Вскоре я увидал их. На широком пространстве, свободном от тростников, стояла неподвижная лодка, — вёсла были подняты кверху. На одном конце сидели Селим и Ганя, на другом, повернувшись к ним спиною, моя сестрёнка, Ева. Ева наклонилась к воде и радостно шлёпала по ней руками; Селим и Ганя сидели почти плечо к плечу и о чём-то горячо разговаривали. Ни малейшее дуновение ветерка не морщило гладкой поверхности воды, — лодка, Ганя, Селим и Ева отражались как в огромном зеркале.

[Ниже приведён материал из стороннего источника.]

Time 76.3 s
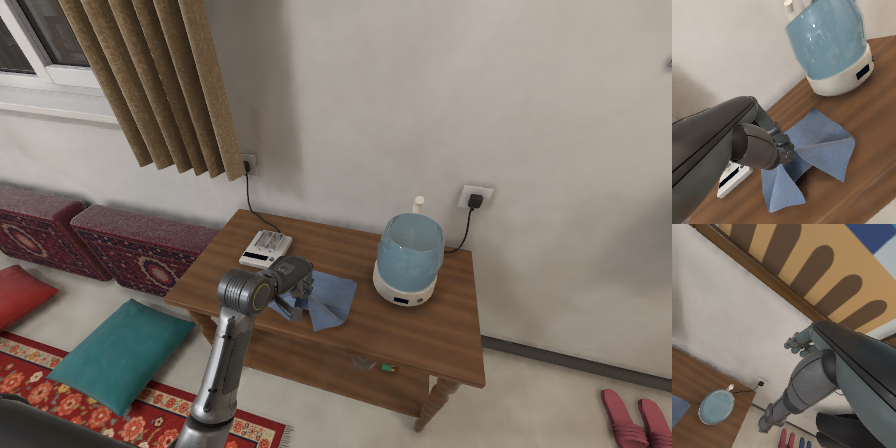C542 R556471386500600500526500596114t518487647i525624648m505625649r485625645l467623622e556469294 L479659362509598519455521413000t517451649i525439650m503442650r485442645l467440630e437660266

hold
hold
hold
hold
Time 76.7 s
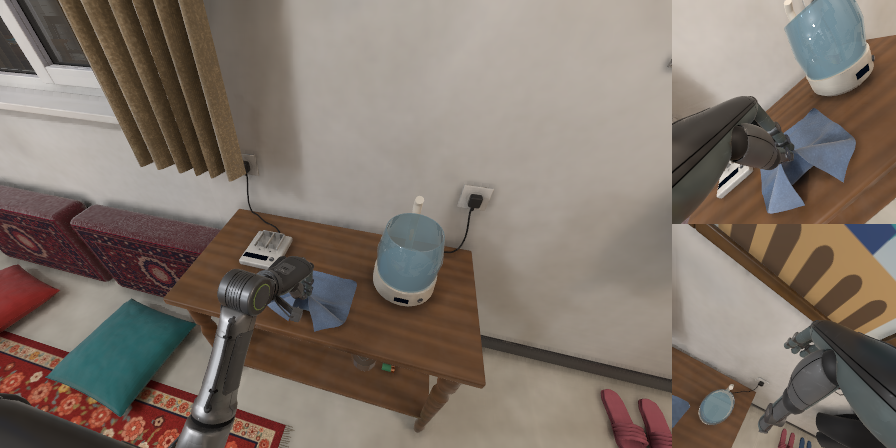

Может быть это была прекрасная картинка, но при виде её я почувствовал, как кровь ударила мне в голову. Я понял всё: они взяли с собой Еву потому, что девочка не могла помешать им и понять их любовных объяснений. Они взяли её для отвода глаз. «Свершилось!» — подумал я про себя. «Свершилось!» — зашумели тростники. «Свершилось!» — прошептала волна, ударяющаяся о край моей лодки, и в глазах моих потемнело; меня попеременно бросало то в жар, то в холод; я чувствовал, как бледнеет моё лицо. «Потерял ты Ганю, потерял!» — кричали какие-то голоса и вокруг меня и во мне самом. А потом кто-то шепнул мне: «придвинься поближе и спрячься в тростниках, тогда ещё и не то увидишь»… Я послушался и ещё больше придвинулся со своею лодкой. Но и отсюда услыхать я ничего не мог, — я только видеть мог лучше. Они сидели рядом, на одной скамье, но за руки не держались. Селим подвинулся к Гане. Одну минуту мне представилось, что он стоял перед ней на коленях и смотрел на неё умоляющими глазами, она же беспокойно оглядывалась вокруг и потом подняла глаза к небу. Я видел, что она была взволнована; я видел, что он умолял её о чём-то; я видел, наконец, как он сложил руки, как она медленно, медленно повернула к нему голову, как начала было склоняться к нему, но вдруг опомнилась, вздрогнула и отодвинулась к самому краю лодки. Тогда он схватил её за рукав, точно боясь, чтоб она не упала в воду. Я видел, что потом он уже не выпускал её руки, а потом не видал уже ничего, потому что какая-то туча заволокла мне глаза. Я выпустил весло и упал на дно лодки. «Ко мне… на помощь!.. Боже, человека убивают!» — кричал я в глубине души. Я чувствовал, что мне не хватает дыхания. О, как я любил и как был несчастен! Лёжа на дне лодки и от бешенства разрывая своё платье, я вместе с тем чувствовал всё бессилие этого бешенства. Да, я был бессилен, бессилен как атлет со связанными руками; что я мог бы сделать? Я мог бы убить Селима, самого себя, мог бы ударить своею лодкой в их лодку и потопить их обоих, но я не мог вырвать из сердца Гани её любовь к Селиму и завладеть ею всецело, безразрывно.